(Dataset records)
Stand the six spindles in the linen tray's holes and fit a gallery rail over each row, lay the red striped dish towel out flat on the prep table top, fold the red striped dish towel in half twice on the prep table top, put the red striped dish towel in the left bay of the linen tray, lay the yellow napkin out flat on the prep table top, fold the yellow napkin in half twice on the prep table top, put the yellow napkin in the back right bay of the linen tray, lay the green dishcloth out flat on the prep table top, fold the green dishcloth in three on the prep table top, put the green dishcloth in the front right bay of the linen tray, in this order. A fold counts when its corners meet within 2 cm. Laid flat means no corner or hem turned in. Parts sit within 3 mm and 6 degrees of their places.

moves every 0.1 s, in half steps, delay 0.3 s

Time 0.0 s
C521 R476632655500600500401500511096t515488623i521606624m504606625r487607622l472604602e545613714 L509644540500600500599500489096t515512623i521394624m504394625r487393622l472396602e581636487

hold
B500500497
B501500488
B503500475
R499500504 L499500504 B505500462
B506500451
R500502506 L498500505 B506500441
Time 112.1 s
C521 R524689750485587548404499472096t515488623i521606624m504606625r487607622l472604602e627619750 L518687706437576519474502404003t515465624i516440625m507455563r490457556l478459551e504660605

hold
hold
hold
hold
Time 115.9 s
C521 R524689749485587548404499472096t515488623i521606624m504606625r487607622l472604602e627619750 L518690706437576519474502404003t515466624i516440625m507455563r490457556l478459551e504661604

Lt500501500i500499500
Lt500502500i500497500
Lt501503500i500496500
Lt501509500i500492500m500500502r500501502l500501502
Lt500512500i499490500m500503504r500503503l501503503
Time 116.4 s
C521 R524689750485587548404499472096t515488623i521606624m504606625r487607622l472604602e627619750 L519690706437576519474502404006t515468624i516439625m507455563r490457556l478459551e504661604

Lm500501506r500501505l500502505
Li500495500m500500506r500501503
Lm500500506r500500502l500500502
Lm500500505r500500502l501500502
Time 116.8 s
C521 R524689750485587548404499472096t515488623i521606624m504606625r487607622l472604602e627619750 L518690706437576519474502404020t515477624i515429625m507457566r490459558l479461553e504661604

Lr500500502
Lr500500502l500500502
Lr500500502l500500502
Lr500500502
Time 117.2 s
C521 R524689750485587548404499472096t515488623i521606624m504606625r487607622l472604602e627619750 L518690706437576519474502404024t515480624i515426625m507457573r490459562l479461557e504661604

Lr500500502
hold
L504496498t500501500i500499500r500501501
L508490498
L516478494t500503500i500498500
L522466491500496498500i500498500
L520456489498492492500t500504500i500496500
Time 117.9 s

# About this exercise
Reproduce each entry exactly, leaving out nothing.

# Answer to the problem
Stand the six spindles in the linen tray's holes and fit a gallery rail over each row, lay the red striped dish towel out flat on the prep table top, fold the red striped dish towel in half twice on the prep table top, put the red striped dish towel in the left bay of the linen tray, lay the yellow napkin out flat on the prep table top, fold the yellow napkin in half twice on the prep table top, put the yellow napkin in the back right bay of the linen tray, lay the green dishcloth out flat on the prep table top, fold the green dishcloth in three on the prep table top, put the green dishcloth in the front right bay of the linen tray, in this order. A fold counts when its corners meet within 2 cm. Laid flat means no corner or hem turned in. Parts sit within 3 mm and 6 degrees of their places.

moves every 0.1 s, in half steps, delay 0.3 s

Time 0.0 s
C521 R476632655500600500401500511096t515488623i521606624m504606625r487607622l472604602e545613714 L509644540500600500599500489096t515512623i521394624m504394625r487393622l472396602e581636487

hold
B500500497
B501500488
B503500475
R499500504 L499500504 B505500462
B506500451
R500502506 L498500505 B506500441
Time 112.1 s
C521 R524689750485587548404499472096t515488623i521606624m504606625r487607622l472604602e627619750 L518687706437576519474502404003t515465624i516440625m507455563r490457556l478459551e504660605

hold
hold
hold
hold
Time 115.9 s
C521 R524689749485587548404499472096t515488623i521606624m504606625r487607622l472604602e627619750 L518690706437576519474502404003t515466624i516440625m507455563r490457556l478459551e504661604

Lt500501500i500499500
Lt500502500i500497500
Lt501503500i500496500
Lt501509500i500492500m500500502r500501502l500501502
Lt500512500i499490500m500503504r500503503l501503503
Time 116.4 s
C521 R524689750485587548404499472096t515488623i521606624m504606625r487607622l472604602e627619750 L519690706437576519474502404006t515468624i516439625m507455563r490457556l478459551e504661604

Lm500501506r500501505l500502505
Li500495500m500500506r500501503
Lm500500506r500500502l500500502
Lm500500505r500500502l501500502
Time 116.8 s
C521 R524689750485587548404499472096t515488623i521606624m504606625r487607622l472604602e627619750 L518690706437576519474502404020t515477624i515429625m507457566r490459558l479461553e504661604

Lr500500502
Lr500500502l500500502
Lr500500502l500500502
Lr500500502
Time 117.2 s
C521 R524689750485587548404499472096t515488623i521606624m504606625r487607622l472604602e627619750 L518690706437576519474502404024t515480624i515426625m507457573r490459562l479461557e504661604

Lr500500502
hold
L504496498t500501500i500499500r500501501
L508490498
L516478494t500503500i500498500
L522466491500496498500i500498500
L520456489498492492500t500504500i500496500
Time 117.9 s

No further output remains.